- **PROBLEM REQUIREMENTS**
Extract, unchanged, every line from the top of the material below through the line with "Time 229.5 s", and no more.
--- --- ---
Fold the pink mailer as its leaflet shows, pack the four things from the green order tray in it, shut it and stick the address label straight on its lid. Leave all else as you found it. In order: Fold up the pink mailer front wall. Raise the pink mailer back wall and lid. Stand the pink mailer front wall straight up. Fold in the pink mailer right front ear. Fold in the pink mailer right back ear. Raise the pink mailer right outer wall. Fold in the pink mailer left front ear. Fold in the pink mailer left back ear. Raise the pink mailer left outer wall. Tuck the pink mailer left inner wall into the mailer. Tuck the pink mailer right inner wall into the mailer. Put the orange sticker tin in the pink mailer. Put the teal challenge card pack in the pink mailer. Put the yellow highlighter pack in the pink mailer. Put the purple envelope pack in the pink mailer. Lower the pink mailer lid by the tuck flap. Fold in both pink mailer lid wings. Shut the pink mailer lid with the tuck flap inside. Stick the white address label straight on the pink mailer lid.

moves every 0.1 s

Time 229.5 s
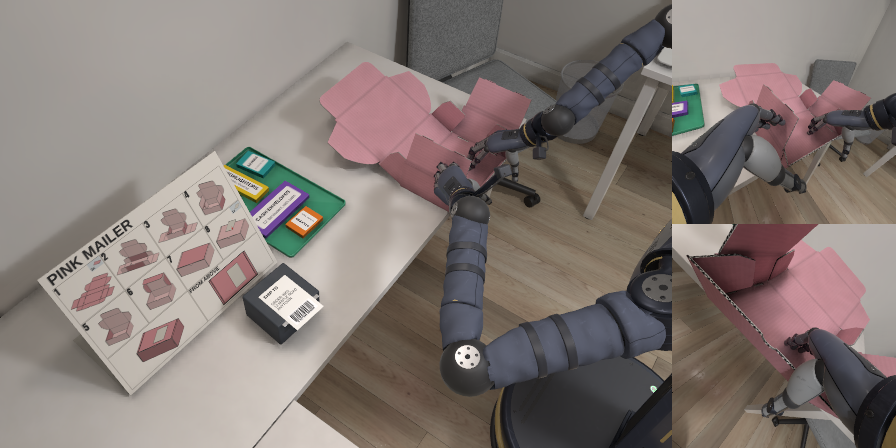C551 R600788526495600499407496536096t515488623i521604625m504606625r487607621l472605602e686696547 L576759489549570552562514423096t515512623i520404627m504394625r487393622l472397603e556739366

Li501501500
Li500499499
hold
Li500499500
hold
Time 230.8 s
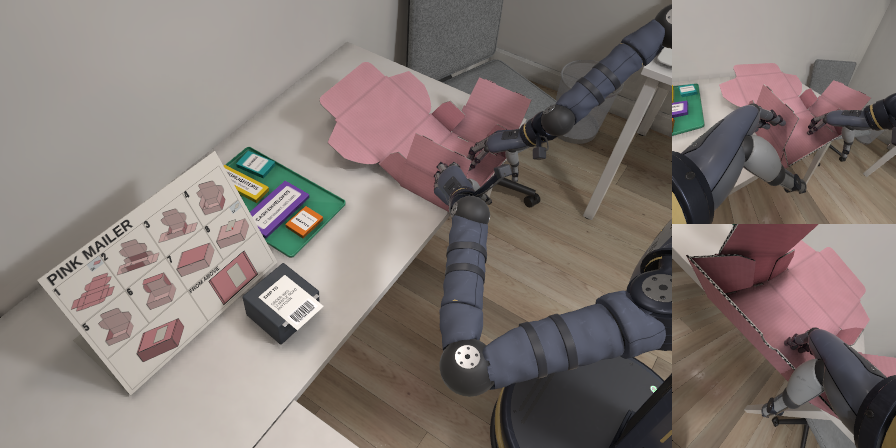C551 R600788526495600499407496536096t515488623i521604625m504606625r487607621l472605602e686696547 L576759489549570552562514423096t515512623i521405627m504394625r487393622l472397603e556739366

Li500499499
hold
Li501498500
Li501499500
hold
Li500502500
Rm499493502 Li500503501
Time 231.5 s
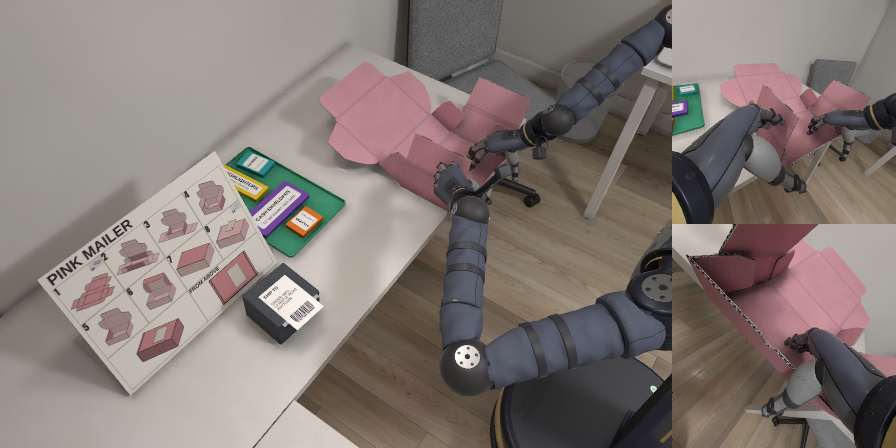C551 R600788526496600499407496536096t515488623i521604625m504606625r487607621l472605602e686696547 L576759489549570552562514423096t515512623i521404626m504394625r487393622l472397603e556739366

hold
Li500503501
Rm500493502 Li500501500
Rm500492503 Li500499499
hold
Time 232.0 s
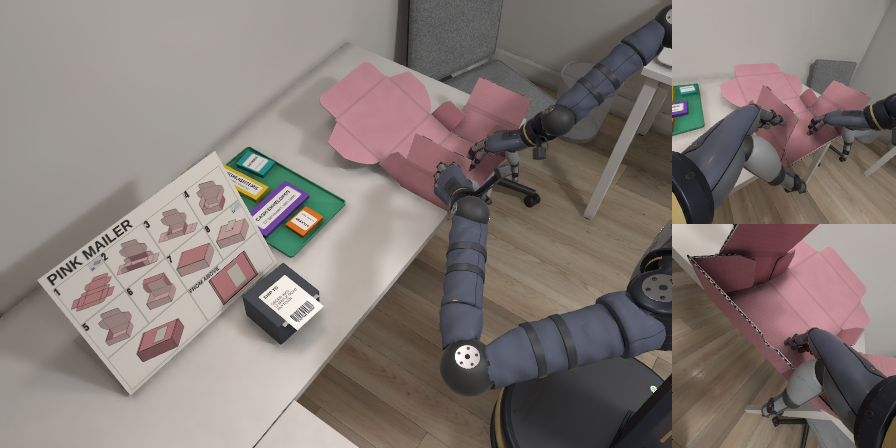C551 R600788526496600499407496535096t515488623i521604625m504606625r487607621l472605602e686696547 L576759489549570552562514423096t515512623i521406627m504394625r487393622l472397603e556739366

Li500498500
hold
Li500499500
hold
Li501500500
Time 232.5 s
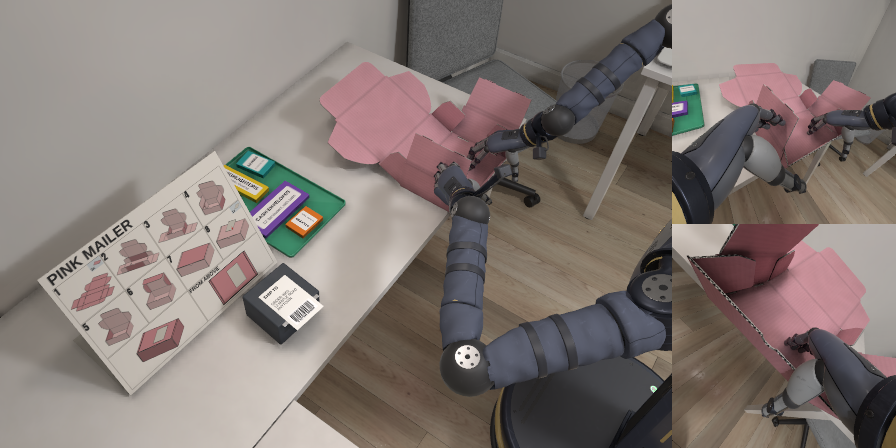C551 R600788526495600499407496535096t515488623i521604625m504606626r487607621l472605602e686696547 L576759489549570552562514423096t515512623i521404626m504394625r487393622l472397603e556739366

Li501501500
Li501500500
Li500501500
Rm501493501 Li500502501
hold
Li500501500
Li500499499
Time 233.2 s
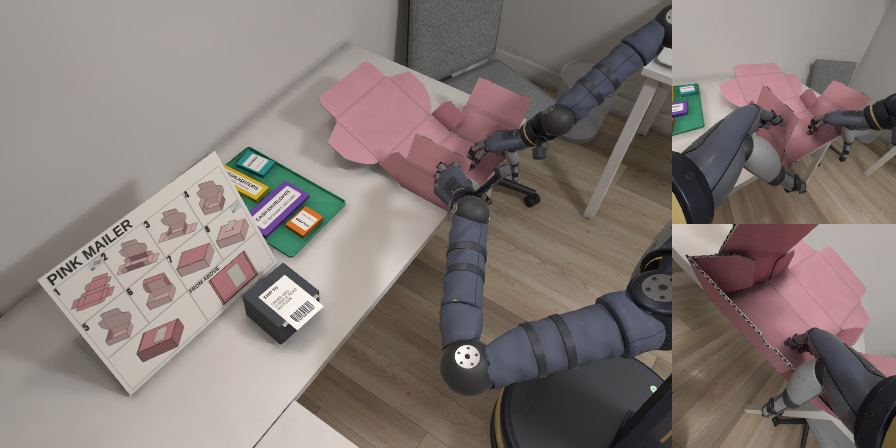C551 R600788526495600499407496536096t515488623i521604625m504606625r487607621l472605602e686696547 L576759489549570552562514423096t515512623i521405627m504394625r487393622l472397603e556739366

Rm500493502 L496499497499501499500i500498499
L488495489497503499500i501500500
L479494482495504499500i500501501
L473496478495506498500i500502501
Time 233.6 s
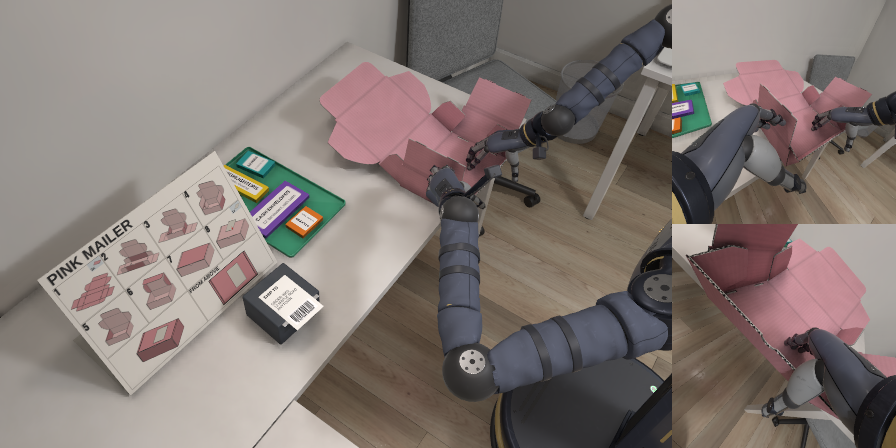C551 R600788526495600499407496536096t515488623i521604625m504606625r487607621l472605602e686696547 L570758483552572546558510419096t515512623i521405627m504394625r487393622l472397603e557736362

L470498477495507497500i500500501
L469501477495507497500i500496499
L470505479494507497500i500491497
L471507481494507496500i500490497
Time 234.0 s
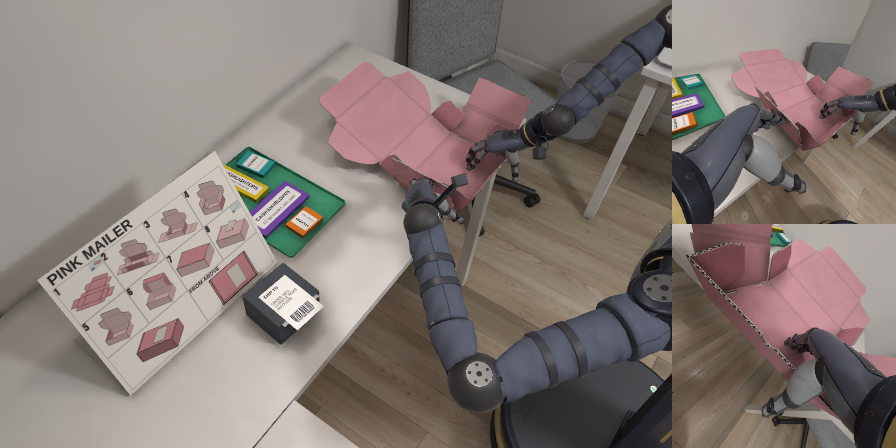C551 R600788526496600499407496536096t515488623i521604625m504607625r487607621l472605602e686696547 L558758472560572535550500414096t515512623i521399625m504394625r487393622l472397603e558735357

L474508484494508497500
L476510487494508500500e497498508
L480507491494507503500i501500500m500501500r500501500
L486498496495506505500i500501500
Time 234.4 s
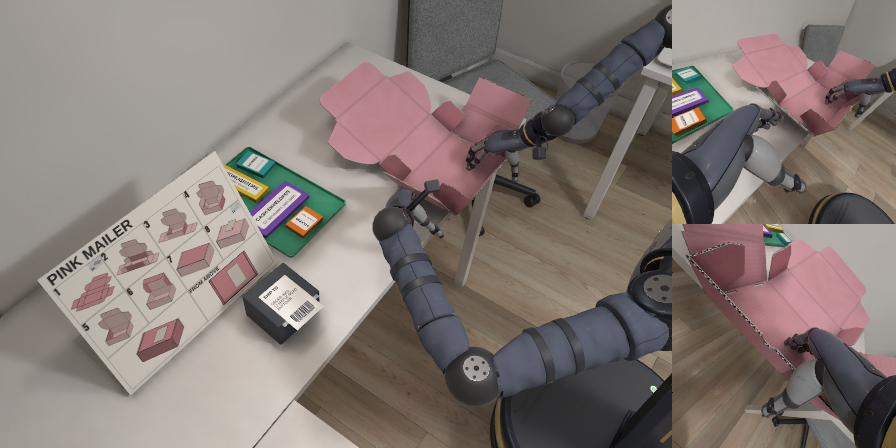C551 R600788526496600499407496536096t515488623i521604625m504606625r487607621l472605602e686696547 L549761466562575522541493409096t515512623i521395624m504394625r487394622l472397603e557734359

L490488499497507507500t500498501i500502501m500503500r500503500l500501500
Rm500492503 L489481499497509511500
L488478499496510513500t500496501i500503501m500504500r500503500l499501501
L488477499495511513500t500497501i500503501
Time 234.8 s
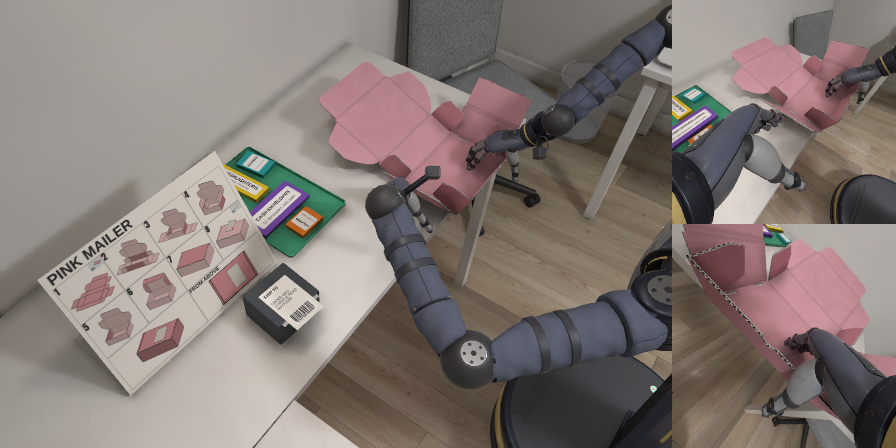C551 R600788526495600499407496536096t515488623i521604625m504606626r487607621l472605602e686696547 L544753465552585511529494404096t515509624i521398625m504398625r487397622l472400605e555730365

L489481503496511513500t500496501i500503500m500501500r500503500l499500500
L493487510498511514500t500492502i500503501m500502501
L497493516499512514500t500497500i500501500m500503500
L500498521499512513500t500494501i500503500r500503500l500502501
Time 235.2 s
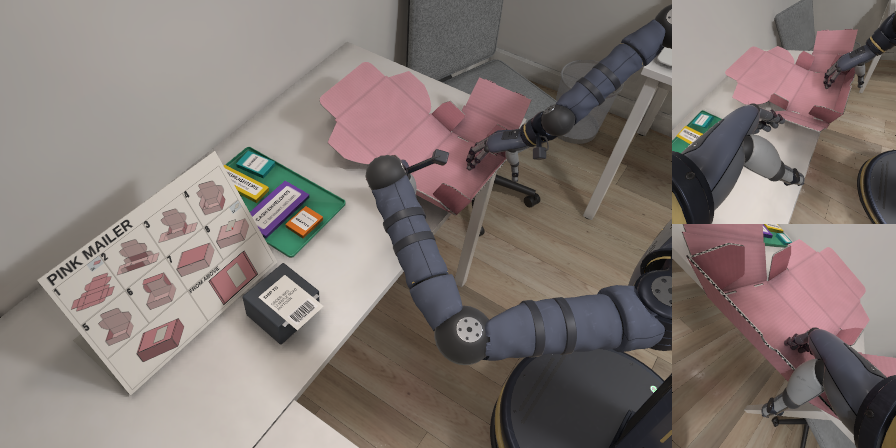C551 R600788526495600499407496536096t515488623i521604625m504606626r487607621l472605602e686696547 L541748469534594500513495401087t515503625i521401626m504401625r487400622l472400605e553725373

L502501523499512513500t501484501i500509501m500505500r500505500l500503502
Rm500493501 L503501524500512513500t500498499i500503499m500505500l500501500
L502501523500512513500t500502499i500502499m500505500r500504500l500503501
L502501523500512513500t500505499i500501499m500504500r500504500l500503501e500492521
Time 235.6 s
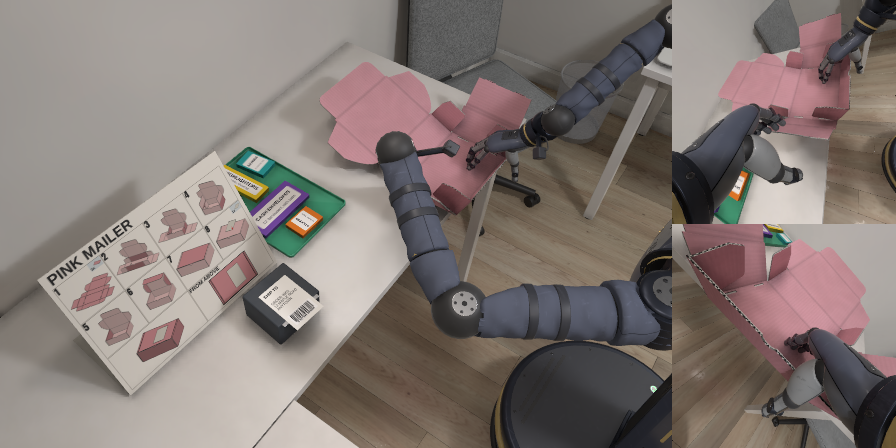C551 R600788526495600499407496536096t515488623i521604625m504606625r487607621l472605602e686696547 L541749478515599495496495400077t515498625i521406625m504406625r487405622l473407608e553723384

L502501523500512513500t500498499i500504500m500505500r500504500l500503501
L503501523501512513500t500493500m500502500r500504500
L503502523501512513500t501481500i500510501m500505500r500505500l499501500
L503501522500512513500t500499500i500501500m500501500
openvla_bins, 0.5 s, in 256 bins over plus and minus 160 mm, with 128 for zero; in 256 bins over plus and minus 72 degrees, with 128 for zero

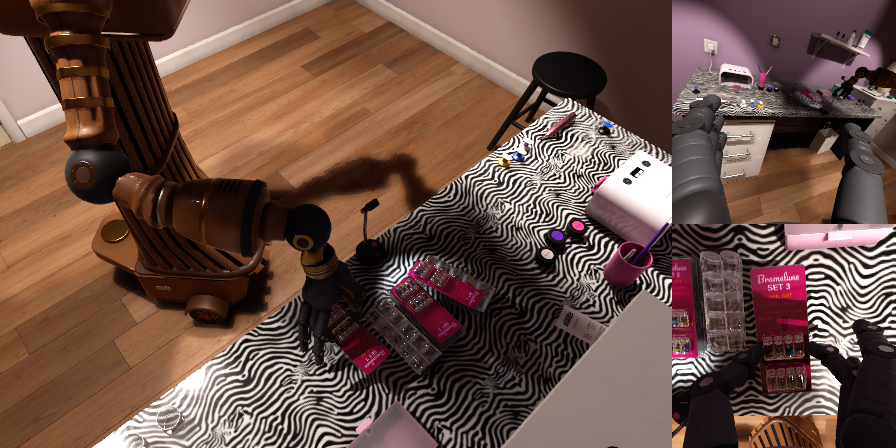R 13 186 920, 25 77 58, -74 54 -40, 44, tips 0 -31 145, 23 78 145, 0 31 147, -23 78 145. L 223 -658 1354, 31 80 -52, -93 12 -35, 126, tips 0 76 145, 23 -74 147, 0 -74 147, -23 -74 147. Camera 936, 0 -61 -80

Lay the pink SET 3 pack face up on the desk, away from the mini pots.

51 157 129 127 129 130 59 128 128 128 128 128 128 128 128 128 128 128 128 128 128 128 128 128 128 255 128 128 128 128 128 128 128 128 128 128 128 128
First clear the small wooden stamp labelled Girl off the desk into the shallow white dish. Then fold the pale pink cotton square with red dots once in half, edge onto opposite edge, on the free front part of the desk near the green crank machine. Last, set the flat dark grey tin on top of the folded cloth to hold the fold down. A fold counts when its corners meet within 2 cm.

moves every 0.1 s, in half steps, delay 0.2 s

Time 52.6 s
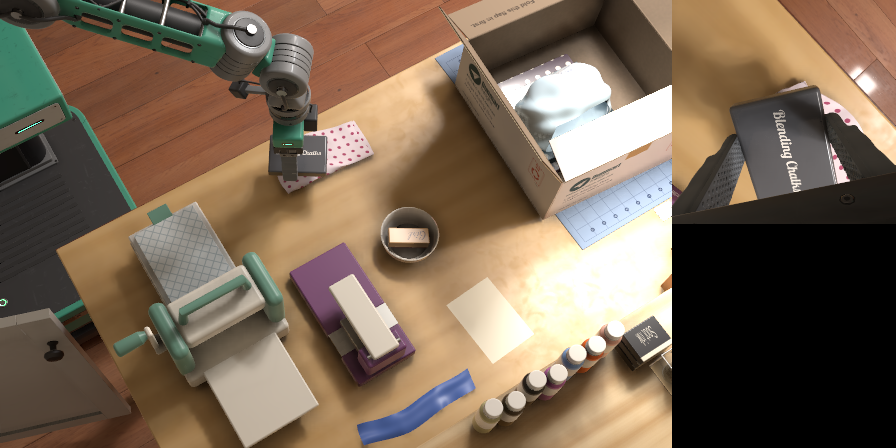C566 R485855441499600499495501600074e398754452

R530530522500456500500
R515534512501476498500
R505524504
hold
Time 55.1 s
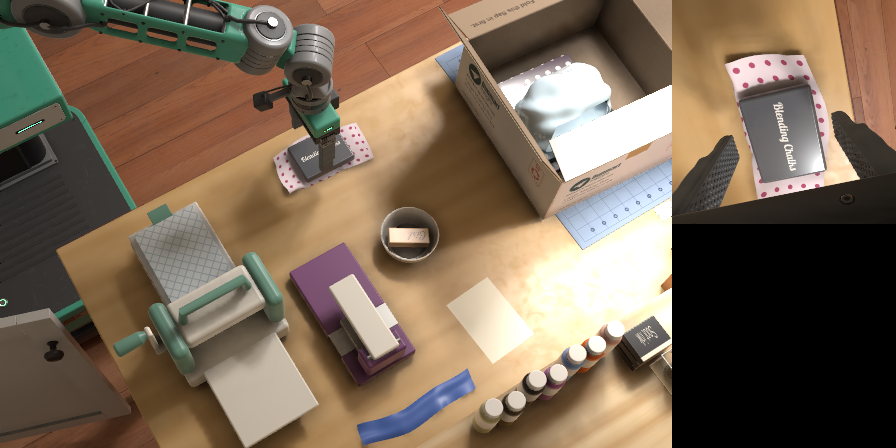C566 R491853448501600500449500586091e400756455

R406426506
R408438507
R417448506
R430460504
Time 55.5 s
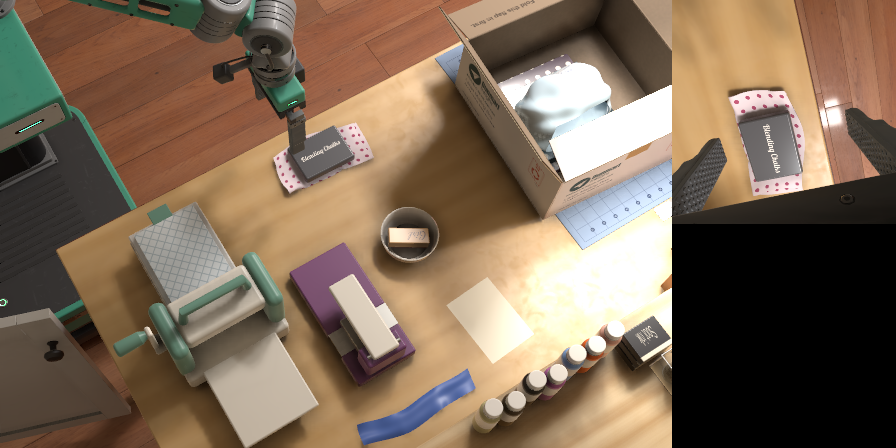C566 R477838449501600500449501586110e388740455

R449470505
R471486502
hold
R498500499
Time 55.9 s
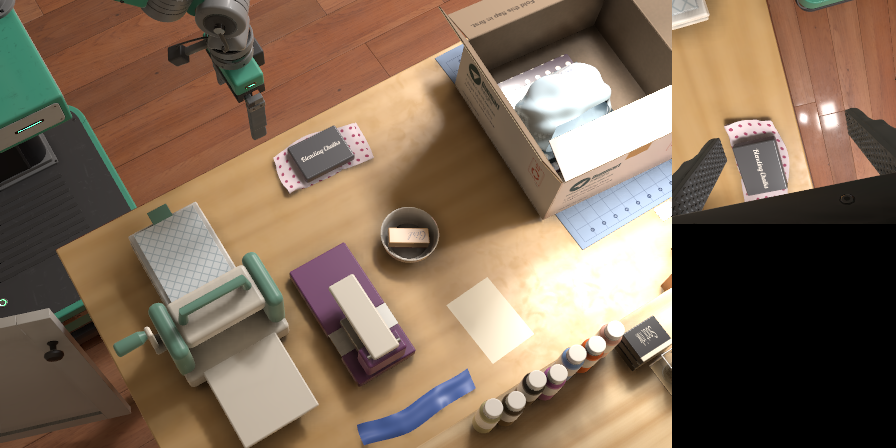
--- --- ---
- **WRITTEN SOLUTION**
Fold the pink mailer as its leaflet shows, pack the four things from the green order tray in it, shut it and stick the address label straight on its lid. Leave all else as you found it. In order: Fold up the pink mailer front wall. Raise the pink mailer back wall and lid. Stand the pink mailer front wall straight up. Fold in the pink mailer right front ear. Fold in the pink mailer right back ear. Raise the pink mailer right outer wall. Fold in the pink mailer left front ear. Fold in the pink mailer left back ear. Raise the pink mailer left outer wall. Tuck the pink mailer left inner wall into the mailer. Tuck the pink mailer right inner wall into the mailer. Put the orange sticker tin in the pink mailer. Put the teal challenge card pack in the pink mailer. Put the yellow highlighter pack in the pink mailer. Put the purple envelope pack in the pink mailer. Lower the pink mailer lid by the tuck flap. Fold in both pink mailer lid wings. Shut the pink mailer lid with the tuck flap inside. Stick the white address label straight on the pink mailer lid.

moves every 0.1 s

Time 229.5 s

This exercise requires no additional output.